Wikimedia Quality Images

Accessing the Dataset

The code for grabbing the metadata of Wikimedia Quality Images, downloading the images, filtering, and processing is available on Paul’s GitHub repo. Some of the preprocessed datasets are also available for download on the Arbutus cloud:

  • WQI-metadata.tar.zst (63MB) The metadata files
  • WQI-people-4k-llama-sim.tar (5.1 GB) Images with people, resized to (up to) 4K, with images smaller than 1080p removed. We use keywords to filer out images with people, and use some heuristics to avoid images with significantly similar contents (including using QWen 3.0, through the LLaMA-cpp-python library to judge the similarity of the content descriptions).
  • WQI-people-4k-llama-sim.tar Same as above, but use LLM to judge the similarity of the content descriptions.
  • WSI-archive_0000000.tar WQI-archive_0000623.tar The whole archive of Wikimedia Quality Images when we downloaded them. Each tar file contains the (up to) 500 images in each metadata JSON file. The dataset was archived at the beginning of 2024.

The code for processing the images is released in a MIT-like licence. Individual images are released under different licences, they are either in the public domain (or CC0) or under a CC-BY or CC-BY-SA licence. Proper attribution is given in this project through the metadata files.

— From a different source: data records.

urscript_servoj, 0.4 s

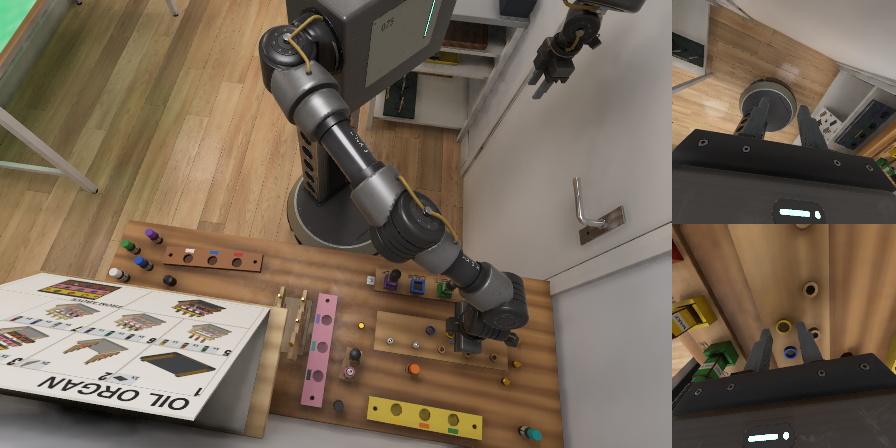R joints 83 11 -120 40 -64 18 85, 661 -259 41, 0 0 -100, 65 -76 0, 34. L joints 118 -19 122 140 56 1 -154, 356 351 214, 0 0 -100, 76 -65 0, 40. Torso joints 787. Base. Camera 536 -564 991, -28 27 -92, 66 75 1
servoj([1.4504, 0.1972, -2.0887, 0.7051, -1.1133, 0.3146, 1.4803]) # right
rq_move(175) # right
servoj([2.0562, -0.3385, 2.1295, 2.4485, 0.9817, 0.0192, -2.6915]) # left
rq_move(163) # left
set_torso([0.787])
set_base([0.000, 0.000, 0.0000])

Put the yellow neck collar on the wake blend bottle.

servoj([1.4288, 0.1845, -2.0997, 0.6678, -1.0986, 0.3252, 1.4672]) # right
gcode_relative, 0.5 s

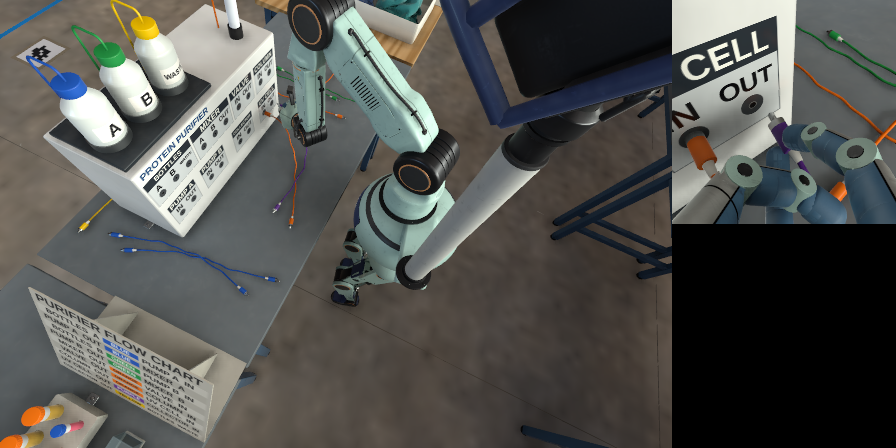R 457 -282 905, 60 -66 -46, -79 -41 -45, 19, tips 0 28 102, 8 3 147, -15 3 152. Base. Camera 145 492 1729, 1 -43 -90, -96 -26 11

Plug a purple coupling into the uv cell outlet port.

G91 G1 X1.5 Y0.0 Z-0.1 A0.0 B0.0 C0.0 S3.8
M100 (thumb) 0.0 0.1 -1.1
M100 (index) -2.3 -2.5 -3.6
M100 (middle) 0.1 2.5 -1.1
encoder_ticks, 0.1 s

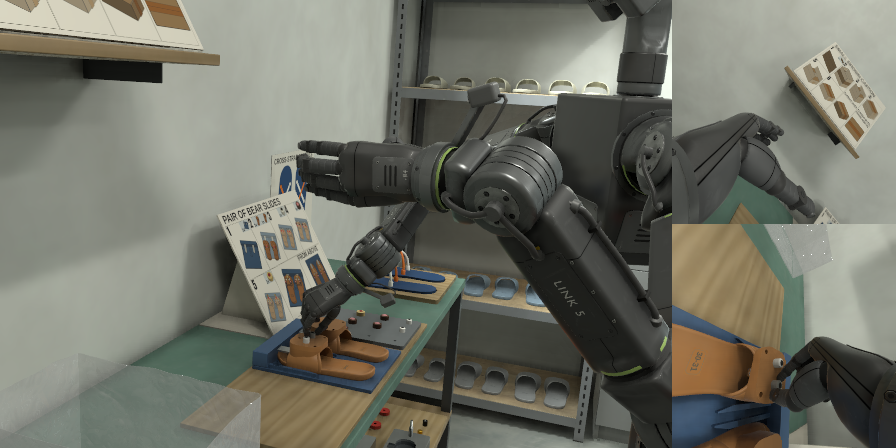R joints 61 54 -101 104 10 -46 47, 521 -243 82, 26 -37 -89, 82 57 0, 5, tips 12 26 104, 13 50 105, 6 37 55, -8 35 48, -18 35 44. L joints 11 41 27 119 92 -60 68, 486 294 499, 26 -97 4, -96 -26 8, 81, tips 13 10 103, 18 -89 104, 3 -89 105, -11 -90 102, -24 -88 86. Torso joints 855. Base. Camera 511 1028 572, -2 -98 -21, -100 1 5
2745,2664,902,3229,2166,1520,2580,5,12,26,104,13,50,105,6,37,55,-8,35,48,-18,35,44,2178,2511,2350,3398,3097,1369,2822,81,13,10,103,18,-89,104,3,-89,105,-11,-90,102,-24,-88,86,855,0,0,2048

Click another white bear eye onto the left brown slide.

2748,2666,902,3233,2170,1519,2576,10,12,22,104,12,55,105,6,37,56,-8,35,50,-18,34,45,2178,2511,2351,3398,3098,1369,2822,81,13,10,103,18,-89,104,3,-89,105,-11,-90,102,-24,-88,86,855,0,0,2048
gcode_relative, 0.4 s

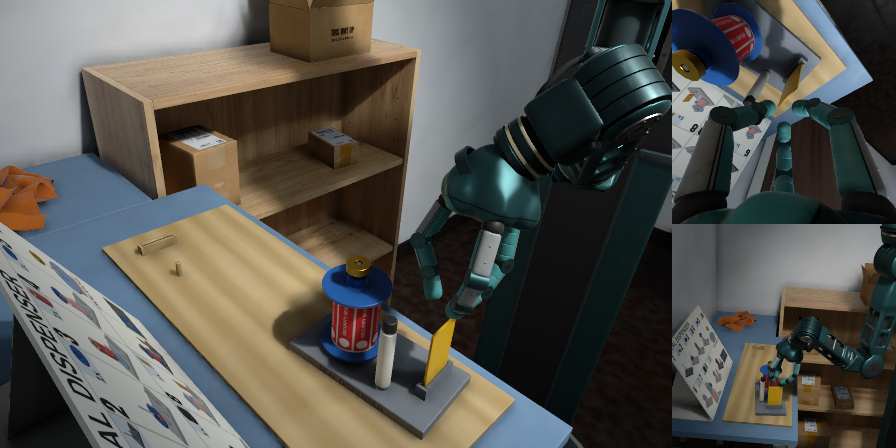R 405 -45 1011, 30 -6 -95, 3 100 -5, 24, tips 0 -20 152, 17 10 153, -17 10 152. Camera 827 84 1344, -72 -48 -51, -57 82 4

We are making the dataset processing tools and preprocessed datasets available to the research community free of charge. If you find this dataset useful in your research, we kindly ask that you give proper attribution to the original sources of the images and reference our project:

1
2
3
4
5
6
7
@inproceedings{yang2025towards,
title={Towards a Universal Image Degradation Model via Content-Degradation Disentanglement},
author={Yang, Wenbo and Wang, Zhongling and Wang, Zhou},
booktitle={Proceedings of the IEEE/CVF International Conference on Computer Vision},
pages={12966--12975},
year={2025}
}

Disclaimer

This project is unrelated to Wikimedia Foundation and Wikipedia.